Heap contents conceptually become:

Priority	Word
2	i
2	love
1	coding
1	leetcode

Because "i" is lexicographically smaller than "love", it ranks higher when frequencies tie.

Step 3: Extract Top K

First pop:

("i", 2)

Second pop:

("love", 2)

Final Result

["i", "love"]

Example 2

Input:

words = ["the","day","is","sunny","the","the","the","sunny","is","is"]
k = 4

Step 1: Count Frequencies

Word	Frequency
the	4
is	3
sunny	2
day	1

Step 2: Build Heap

Conceptual ordering:

Priority	Word
4	the
3	is
2	sunny
1	day

Step 3: Extract Top K

Pop sequence:

Extraction	Word
1	the
2	is
3	sunny
4	day

Final Result

["the", "is", "sunny", "day"]

Complexity Analysis

Measure	Complexity	Explanation
Time	O(n + m log m)	Counting takes O(n), heap insertions take O(m log m)
Space	O(m)	Frequency map and heap store unique words

Here:

n is the total number of words.
m is the number of unique words.

The frequency counting phase is linear because each word is processed exactly once. Heap insertion occurs once per unique word. Since the heap may contain all unique words, insertion complexity becomes O(m log m).

If we instead maintain a heap of size k, the complexity can be improved to O(n log k).

Test Cases

solution = Solution()

# Example 1
assert solution.topKFrequent(
    ["i","love","leetcode","i","love","coding"], 2
) == ["i","love"]

# Example 2
assert solution.topKFrequent(
    ["the","day","is","sunny","the","the","the","sunny","is","is"], 4
) == ["the","is","sunny","day"]

# Single word input
assert solution.topKFrequent(
    ["hello"], 1
) == ["hello"]

# All words identical
assert solution.topKFrequent(
    ["a","a","a","a"], 1
) == ["a"]

# All words unique
assert solution.topKFrequent(
    ["c","b","a"], 3
) == ["a","b","c"]

# Tie frequency with lexicographical ordering
assert solution.topKFrequent(
    ["apple","banana","apple","banana","cat"], 2
) == ["apple","banana"]

# k equals number of unique words
assert solution.topKFrequent(
    ["x","y","z","x"], 3
) == ["x","y","z"]

# Larger frequency dominance
assert solution.topKFrequent(
    ["a","a","a","b","b","c"], 2
) == ["a","b"]

# Lexicographical tie-breaking
assert solution.topKFrequent(
    ["aa","ab","ac","aa","ab","ac"], 3
) == ["aa","ab","ac"]

Test	Why
Example 1	Validates standard frequency counting
Example 2	Validates multiple frequencies
Single word input	Smallest valid input
All words identical	Ensures repeated counting works
All words unique	Tests lexicographical ordering only
Tie frequency case	Validates alphabetical tie-breaking
k equals unique count	Ensures full output handling
Larger frequency dominance	Confirms highest counts come first
Equal frequency ordering	Verifies lexicographical comparison

Edge Cases

One important edge case occurs when all words have the same frequency. In this situation, the output ordering depends entirely on lexicographical order. Many incorrect solutions forget this secondary sorting rule and produce arbitrary ordering. The implementation handles this correctly because tuple comparison in Python automatically compares the word when frequencies tie.

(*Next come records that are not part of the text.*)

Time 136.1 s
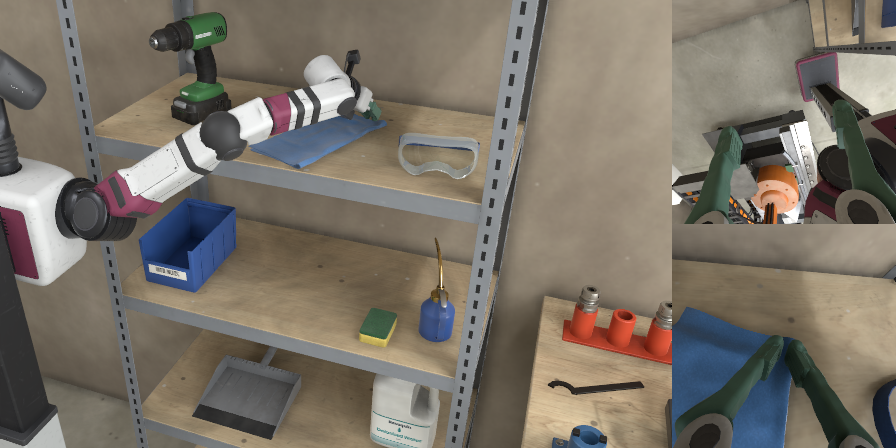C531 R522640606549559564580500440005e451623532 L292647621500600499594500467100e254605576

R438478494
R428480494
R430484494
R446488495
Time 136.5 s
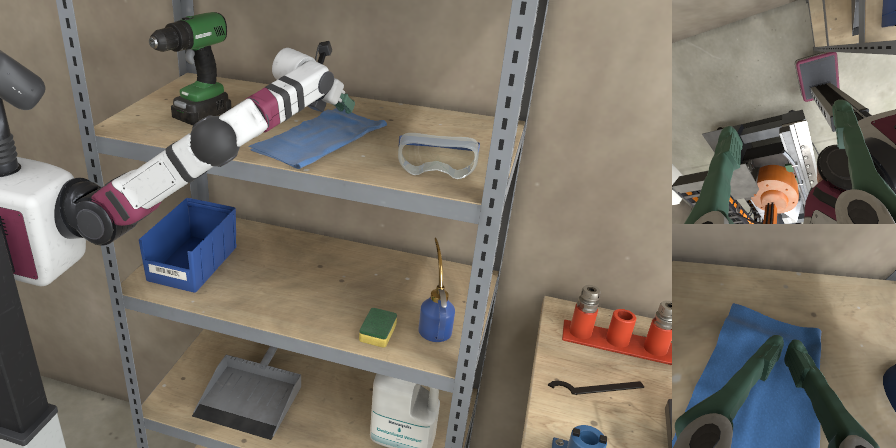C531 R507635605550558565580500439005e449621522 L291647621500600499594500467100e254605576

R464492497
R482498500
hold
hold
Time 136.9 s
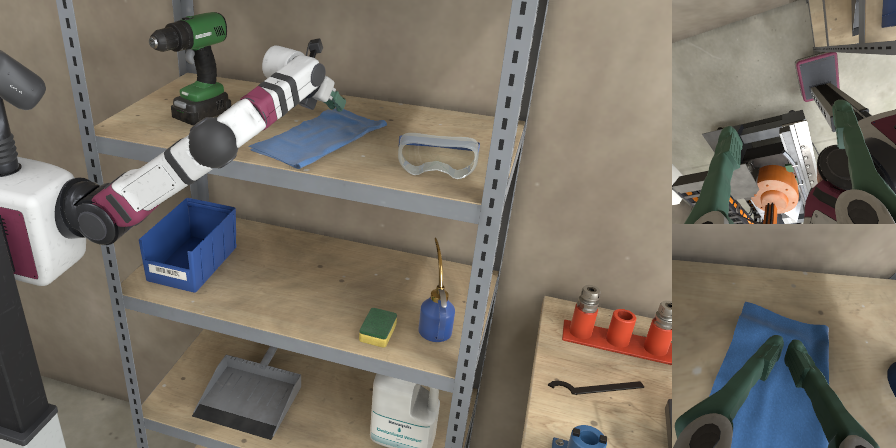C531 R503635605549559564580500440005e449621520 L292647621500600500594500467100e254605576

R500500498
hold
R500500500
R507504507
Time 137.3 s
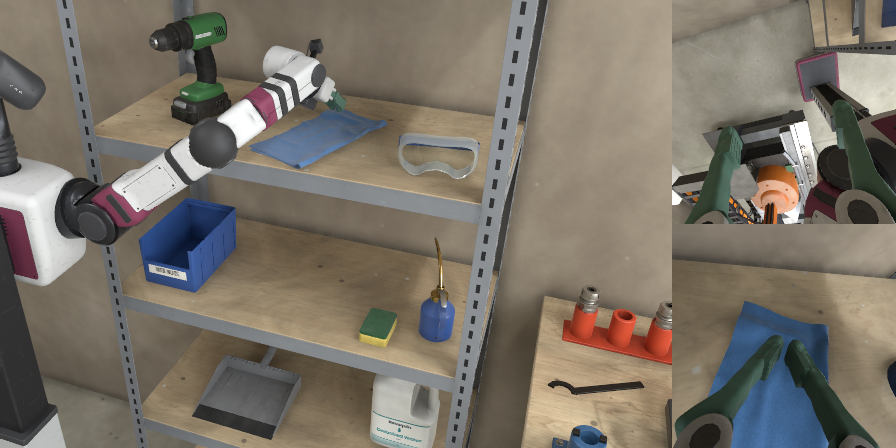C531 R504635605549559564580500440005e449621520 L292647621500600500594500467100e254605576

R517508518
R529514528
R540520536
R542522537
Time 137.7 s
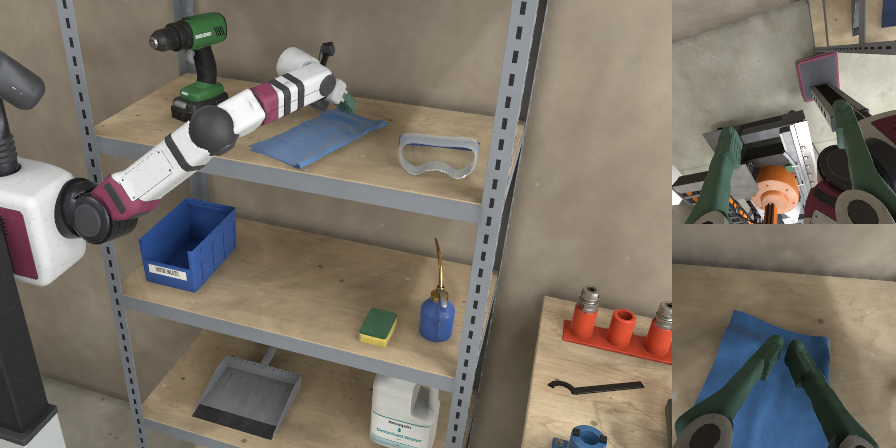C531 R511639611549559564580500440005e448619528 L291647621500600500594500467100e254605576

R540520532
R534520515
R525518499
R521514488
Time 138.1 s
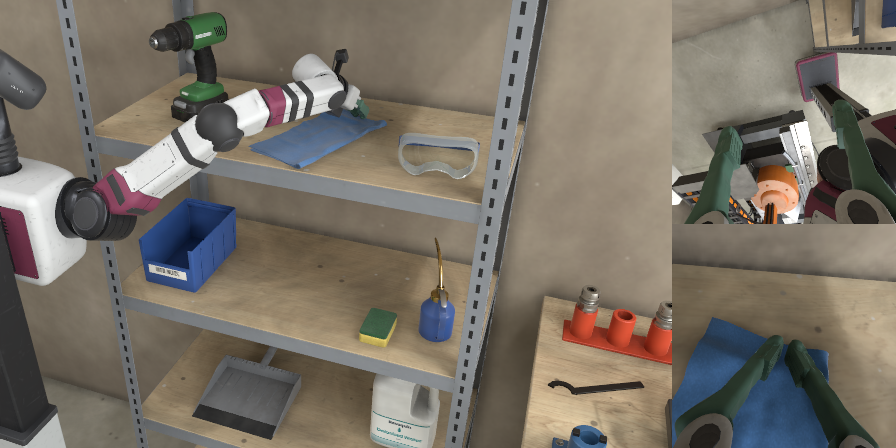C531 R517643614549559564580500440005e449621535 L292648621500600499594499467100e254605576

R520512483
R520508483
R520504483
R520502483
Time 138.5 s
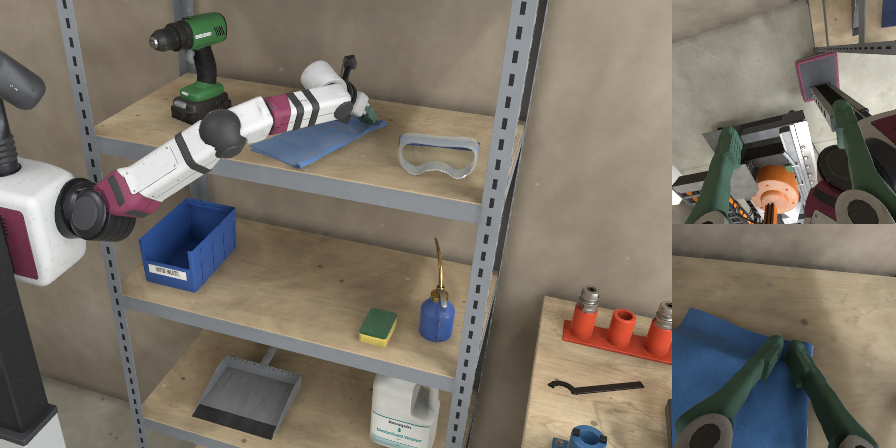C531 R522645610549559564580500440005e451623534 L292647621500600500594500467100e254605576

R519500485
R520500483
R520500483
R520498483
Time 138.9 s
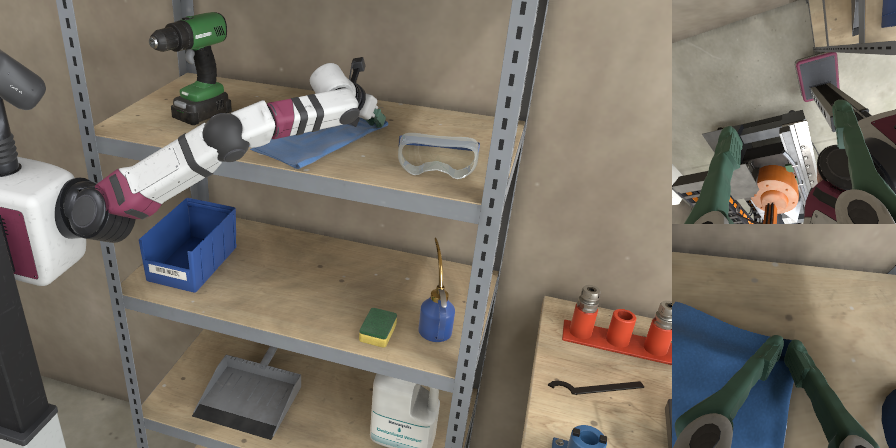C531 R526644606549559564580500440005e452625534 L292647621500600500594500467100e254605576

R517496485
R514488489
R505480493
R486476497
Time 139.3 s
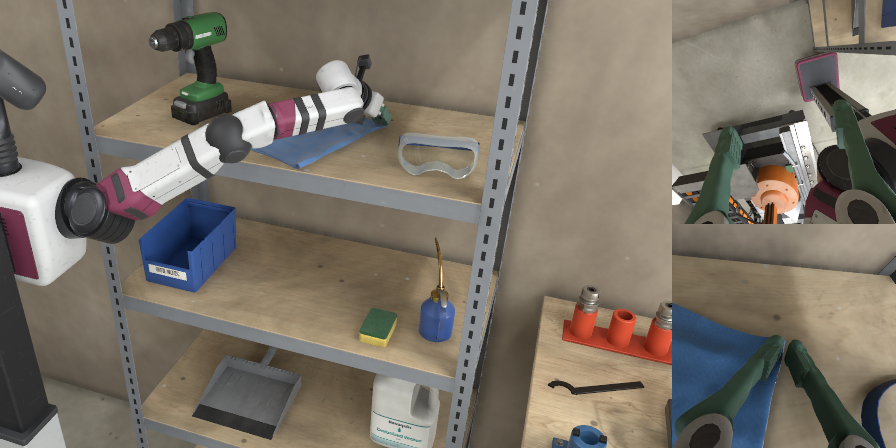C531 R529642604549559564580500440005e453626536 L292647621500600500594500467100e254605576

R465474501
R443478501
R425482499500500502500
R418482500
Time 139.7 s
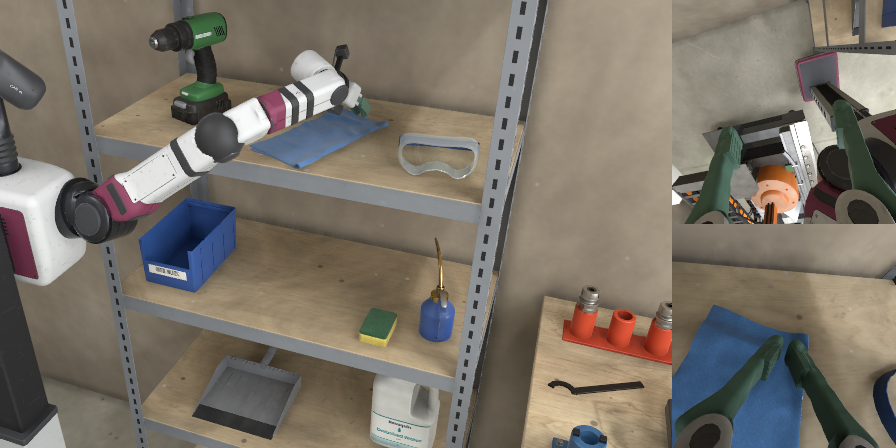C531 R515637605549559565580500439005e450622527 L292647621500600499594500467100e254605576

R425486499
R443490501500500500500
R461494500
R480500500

Another important case is when there is only one unique word repeated many times. A buggy implementation may incorrectly assume multiple distinct elements exist or mishandle heap extraction. Since the frequency map stores unique words naturally, the solution correctly returns the single repeated word.

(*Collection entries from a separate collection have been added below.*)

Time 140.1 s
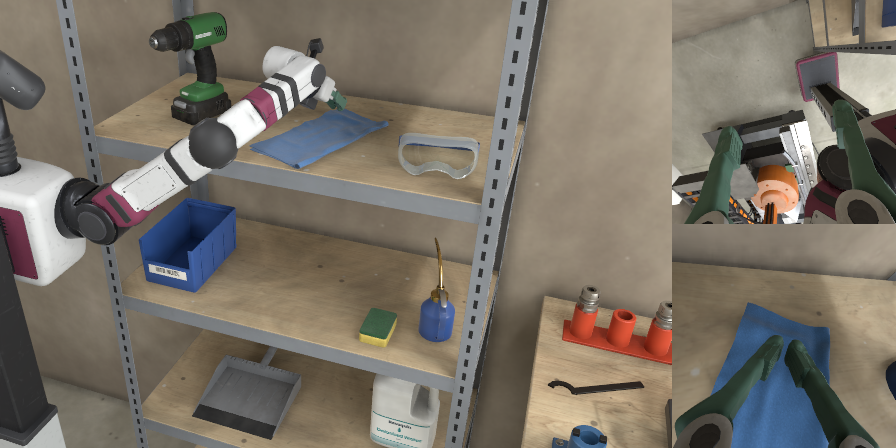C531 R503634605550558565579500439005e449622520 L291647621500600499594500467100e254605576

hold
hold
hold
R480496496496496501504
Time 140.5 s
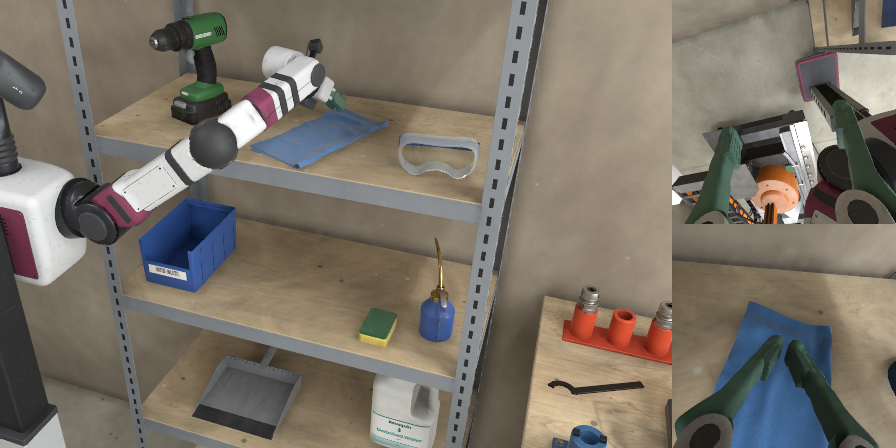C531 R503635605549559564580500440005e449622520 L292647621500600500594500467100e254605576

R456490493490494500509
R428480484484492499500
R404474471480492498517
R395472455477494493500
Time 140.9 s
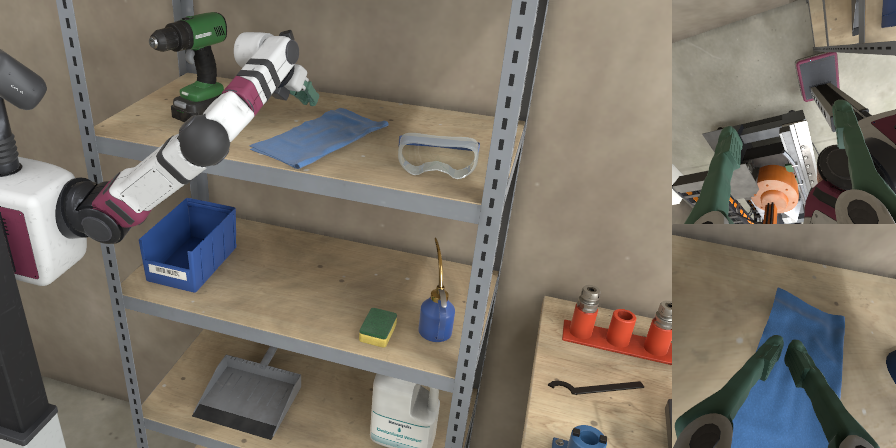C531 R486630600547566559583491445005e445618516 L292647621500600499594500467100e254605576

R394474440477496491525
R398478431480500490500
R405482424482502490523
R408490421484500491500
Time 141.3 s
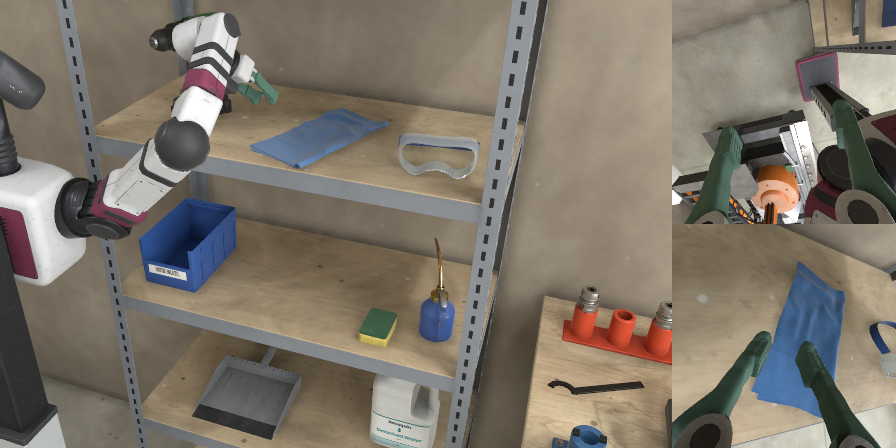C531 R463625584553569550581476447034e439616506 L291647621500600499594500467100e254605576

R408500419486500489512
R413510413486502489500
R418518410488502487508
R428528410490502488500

A third edge case happens when k equals the number of unique words. In this scenario, the algorithm must return every unique word in properly sorted order. Some heap-based implementations accidentally discard elements or reverse ordering incorrectly. Because the implementation extracts exactly k elements after building the heap, every unique word appears exactly once in the final result.

A final subtle case involves words that differ only slightly lexicographically, such as "aa", "ab", and "ac". Incorrect custom comparators often mishandle alphabetical ordering. Using tuple ordering in Python guarantees lexicographical comparisons follow the language's built-in string comparison semantics.